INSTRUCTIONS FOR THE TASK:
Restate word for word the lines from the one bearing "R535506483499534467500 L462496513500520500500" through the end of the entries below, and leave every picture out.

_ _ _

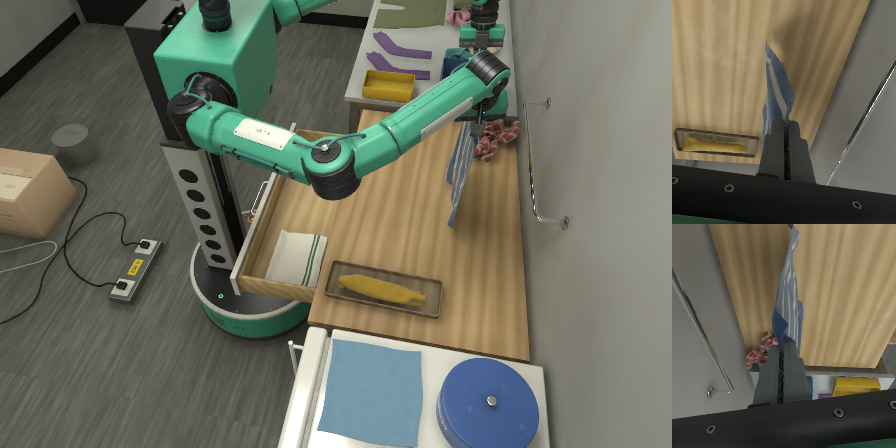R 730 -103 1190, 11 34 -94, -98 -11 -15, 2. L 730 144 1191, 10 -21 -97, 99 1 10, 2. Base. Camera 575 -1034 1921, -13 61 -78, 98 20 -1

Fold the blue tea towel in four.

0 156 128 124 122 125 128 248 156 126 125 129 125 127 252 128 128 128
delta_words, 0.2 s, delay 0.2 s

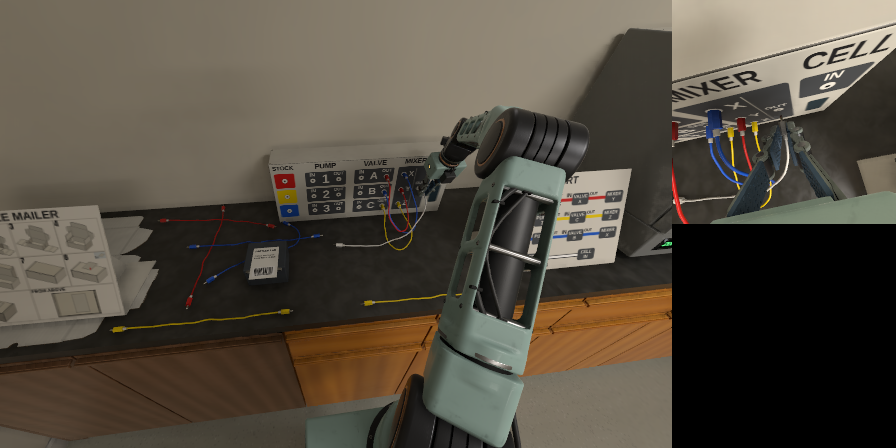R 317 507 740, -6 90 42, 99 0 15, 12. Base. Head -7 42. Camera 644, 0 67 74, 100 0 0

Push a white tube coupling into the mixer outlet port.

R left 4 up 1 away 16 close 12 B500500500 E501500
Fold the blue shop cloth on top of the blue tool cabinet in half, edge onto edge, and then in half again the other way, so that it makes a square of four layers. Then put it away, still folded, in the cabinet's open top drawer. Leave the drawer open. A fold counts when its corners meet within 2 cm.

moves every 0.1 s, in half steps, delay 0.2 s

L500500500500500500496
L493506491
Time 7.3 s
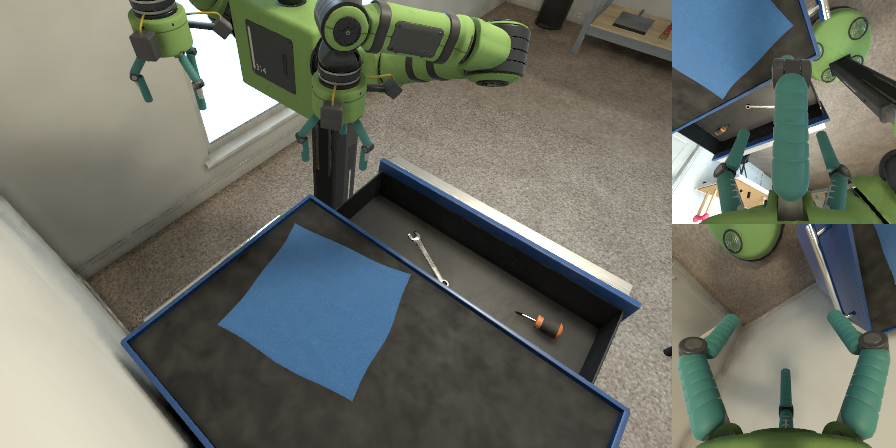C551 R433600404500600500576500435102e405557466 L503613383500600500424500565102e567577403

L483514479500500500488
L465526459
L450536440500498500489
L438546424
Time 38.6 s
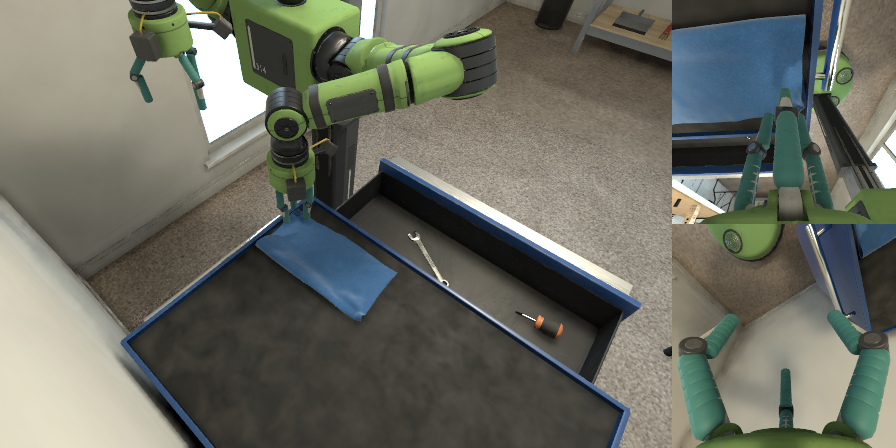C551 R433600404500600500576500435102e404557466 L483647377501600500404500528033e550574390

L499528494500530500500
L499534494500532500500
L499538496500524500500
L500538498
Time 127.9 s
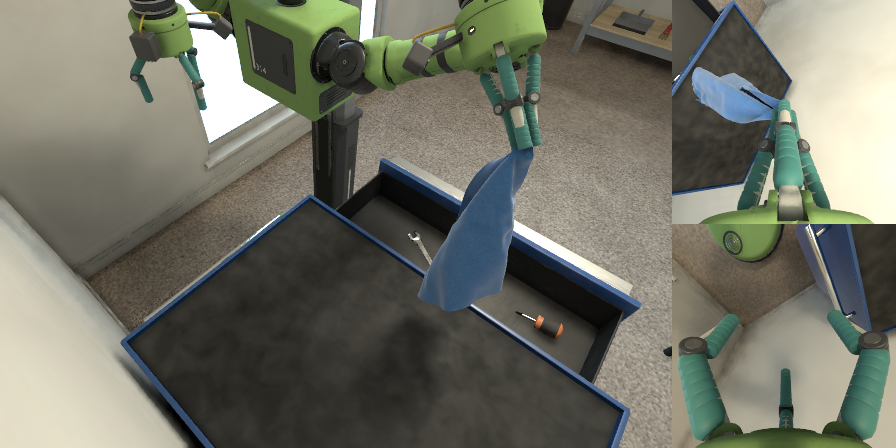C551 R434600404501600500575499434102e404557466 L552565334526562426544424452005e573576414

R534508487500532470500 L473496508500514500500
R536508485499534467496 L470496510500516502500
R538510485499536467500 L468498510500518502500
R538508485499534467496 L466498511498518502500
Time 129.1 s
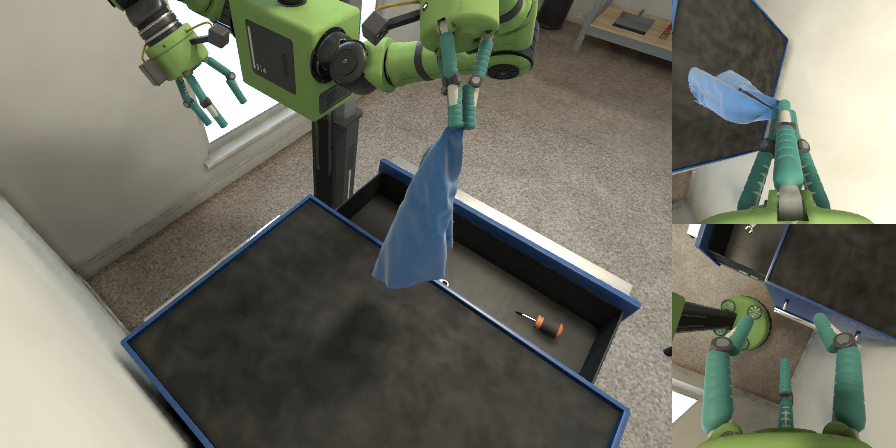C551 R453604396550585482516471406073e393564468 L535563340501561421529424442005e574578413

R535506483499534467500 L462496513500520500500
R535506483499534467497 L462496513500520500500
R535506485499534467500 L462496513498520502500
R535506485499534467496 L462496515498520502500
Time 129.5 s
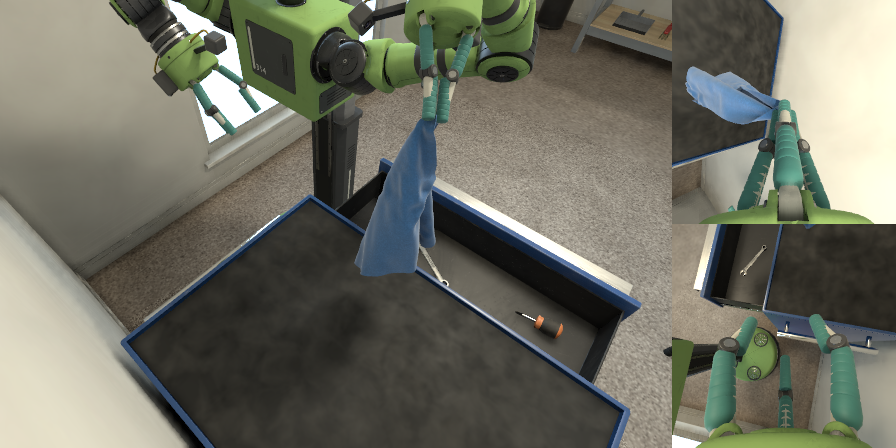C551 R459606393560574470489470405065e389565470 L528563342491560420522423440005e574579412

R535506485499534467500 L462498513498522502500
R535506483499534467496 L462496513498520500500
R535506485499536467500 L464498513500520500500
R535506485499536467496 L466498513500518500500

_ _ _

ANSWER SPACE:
R535506483499534467500 L462496513500520500500
R535506483499534467497 L462496513500520500500
R535506485499534467500 L462496513498520502500
R535506485499534467496 L462496515498520502500
Time 129.5 s
C551 R459606393560574470489470405065e389565470 L528563342491560420522423440005e574579412

R535506485499534467500 L462498513498522502500
R535506483499534467496 L462496513498520500500
R535506485499536467500 L464498513500520500500
R535506485499536467496 L466498513500518500500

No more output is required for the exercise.